Выбрать главу

Несмотря на эти перемены, Штраус остался на вершине интереса публики, зафиксировав всеобщую растерянность и дезориентацию после объединения, всеобщий поворот в обществе к метафизике, к оккультному знанию. Знаки сомнения расставлены повсюду в его «Финальном хоре» (1991), третий акт которого разыгрывается 9 ноября 1989 года, в день падения берлинской стены, — сомнительными казались автору успех объединения и национальная идея вообще. Героев драмы «Равновесие» (1993) после разрушения привычного баланса сил и противоречий в обществе, взрыва всех привычных норм одолевает невыразимая тоска по иллюзорному внутреннему равновесию.

В начале февраля 1993 года в еженедельнике «Шпигель» неожиданно появилось длинное и весьма нелегкое для восприятия простого читателя эссе Штрауса «Назревающая трагедия». Вырисовывался слишком неприятный коллективный портрет нации (современные немцы слишком самообольщенные, сытые, жадные до удовольствий, бесстыжи в своих притязаниях и непредсказуемо агрессивны в своем слишком возбудимом, нервном строе; в нищенствующих цыганах и то больше достоинства…). Написать одно это значило бросить обществу перчатку. Главным содержанием эссе явилась критика стабилизировавшегося общества, духовного состояния нации и устоев немецкого либерализма, развенчание леворадикалистской практики и обоснование собственной теории «консервативной культуры».

Долгое время, кто бы ни говорил или ни писал после о драматурге, разговор в агрессивно-оскорбительном тоне начинался непременно с этого текста, как будто бы его автор не создал ничего другого. Во многом благодаря месту публикации эссе было воспринято как политический вызов, и даже после длившейся более двух лет полемики немногие были готовы отнестись к нему с эстетической точки зрения. Казалось, что со времени статьи Белля о судьбе террористки Ульрики Майнхоф в Германии не появлялось писательских выступлений, которые бы так будоражили умы. Однако на этом и кончалось все сходство с левыми писателями, Энсценсбергером, Грассом, в свое время четко обозначившими принцип ангажированности. Ему Штраус давно уже противопоставил позицию стороннего наблюдателя «дебилизации» общества, позицию невовлеченного, непричастного. Теперь же неискушенного в публичных баталиях автора эссе принялись клеймить как «опасного путаника», да что там — «фашиста», компас которого смотрит в сторону, противоположную современности, — в сторону Ницше и Шпенглера.

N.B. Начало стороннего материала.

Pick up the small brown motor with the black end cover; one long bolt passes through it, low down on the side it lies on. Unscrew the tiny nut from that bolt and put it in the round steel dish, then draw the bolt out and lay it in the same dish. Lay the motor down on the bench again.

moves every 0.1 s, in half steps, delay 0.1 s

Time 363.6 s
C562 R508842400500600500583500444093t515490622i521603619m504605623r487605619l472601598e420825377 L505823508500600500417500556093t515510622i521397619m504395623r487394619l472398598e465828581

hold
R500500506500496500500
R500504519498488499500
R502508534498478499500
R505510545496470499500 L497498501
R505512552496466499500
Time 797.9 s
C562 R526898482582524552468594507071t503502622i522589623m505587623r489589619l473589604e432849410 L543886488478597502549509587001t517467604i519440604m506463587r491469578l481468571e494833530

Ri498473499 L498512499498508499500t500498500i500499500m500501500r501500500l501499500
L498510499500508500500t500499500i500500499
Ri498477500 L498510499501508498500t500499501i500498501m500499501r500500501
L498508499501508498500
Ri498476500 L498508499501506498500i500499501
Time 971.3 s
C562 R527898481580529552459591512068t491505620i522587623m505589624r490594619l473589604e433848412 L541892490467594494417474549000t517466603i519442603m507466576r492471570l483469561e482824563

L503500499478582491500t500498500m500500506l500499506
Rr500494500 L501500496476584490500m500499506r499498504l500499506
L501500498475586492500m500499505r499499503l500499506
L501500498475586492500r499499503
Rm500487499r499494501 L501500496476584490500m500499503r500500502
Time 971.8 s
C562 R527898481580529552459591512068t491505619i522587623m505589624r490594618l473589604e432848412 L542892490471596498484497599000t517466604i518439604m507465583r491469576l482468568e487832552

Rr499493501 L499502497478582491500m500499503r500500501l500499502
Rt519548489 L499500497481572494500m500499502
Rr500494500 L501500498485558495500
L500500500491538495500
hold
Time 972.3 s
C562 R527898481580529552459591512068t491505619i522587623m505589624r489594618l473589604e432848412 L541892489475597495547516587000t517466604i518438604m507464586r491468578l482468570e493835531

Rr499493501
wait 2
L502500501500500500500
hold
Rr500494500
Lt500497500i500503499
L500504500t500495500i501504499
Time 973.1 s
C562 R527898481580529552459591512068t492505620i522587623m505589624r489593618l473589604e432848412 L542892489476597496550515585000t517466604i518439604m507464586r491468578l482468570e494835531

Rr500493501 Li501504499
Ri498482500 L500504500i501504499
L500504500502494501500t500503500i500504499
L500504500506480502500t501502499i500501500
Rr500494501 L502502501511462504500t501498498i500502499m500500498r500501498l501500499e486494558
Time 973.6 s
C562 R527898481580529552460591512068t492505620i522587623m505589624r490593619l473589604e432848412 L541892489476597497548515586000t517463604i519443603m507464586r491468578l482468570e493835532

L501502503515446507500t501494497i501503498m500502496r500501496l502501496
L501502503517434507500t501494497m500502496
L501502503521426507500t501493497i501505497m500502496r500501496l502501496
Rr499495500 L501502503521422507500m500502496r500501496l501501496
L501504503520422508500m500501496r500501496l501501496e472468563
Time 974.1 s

Оппонентов возмущало многое: и то, что автор отступил от традиций левой интеллигенции и недооценивает праворадикальную опасность в ФРГ, и то, что любая фантазия поэта для него по своей сути является правой, и то, что трагедия — это в момент эпохального крушения стены и объединения! — производилась им в высшую категорию понимания общественных отношений. После того, как драматург позволил включить свое эссе в «мрачно-реакционный сборник» «Самоосознающая нация», старые друзья из «Театер хойте» разорвали с ним отношения.

Дискуссия вокруг эссе в «Шпигеле» обозначила окончательную смену поколений «68-го» и «89-го» годов. Подводя черту периоду коллективных акций и политических заявлений, эссе давало понять, что раскол внутри левых интеллектуалов окончательно свершился и что крайний, агностический индивидуализм, равно как и размышления об особом немецком пути, вполне может быть позволительной платформой для немецкого писателя. Лишь со временем у кого-то возникло сомнение — было ли моральное презрение верным ответом на провокацию Штрауса.

Новые тенденции в немецком искусстве, по Штраусу, вовсе не увенчались нежными постмодернистскими побегами, а прерваны «культурным шоком»; охватившие общество реакции враждебности быстро перерастают в ненависть, сейсмические признаки еще большей беды. «История не прекратила давать свои трагические распоряжения, никто не может предвидеть того, не перенесет ли наша ненасильственность заразу войны на наших потомков» (Штраус). Это — «террор предчувствия». Драматизм ощущения исторического сдвига у Штрауса не менее обостренный, чем у левых, однако их рецепты изменения мира он давно отверг. Мистик-романтик Штраус смотрит на историю, подобно Клейсту, как на свободную борьбу стихийных начал, в которую только избранная личность может привнести этическое начало. Что может писатель противопоставить этой «терситовской культуре», пронизанной злобой и презрением? Только божественное, «теофаническое величие» художественного произведения.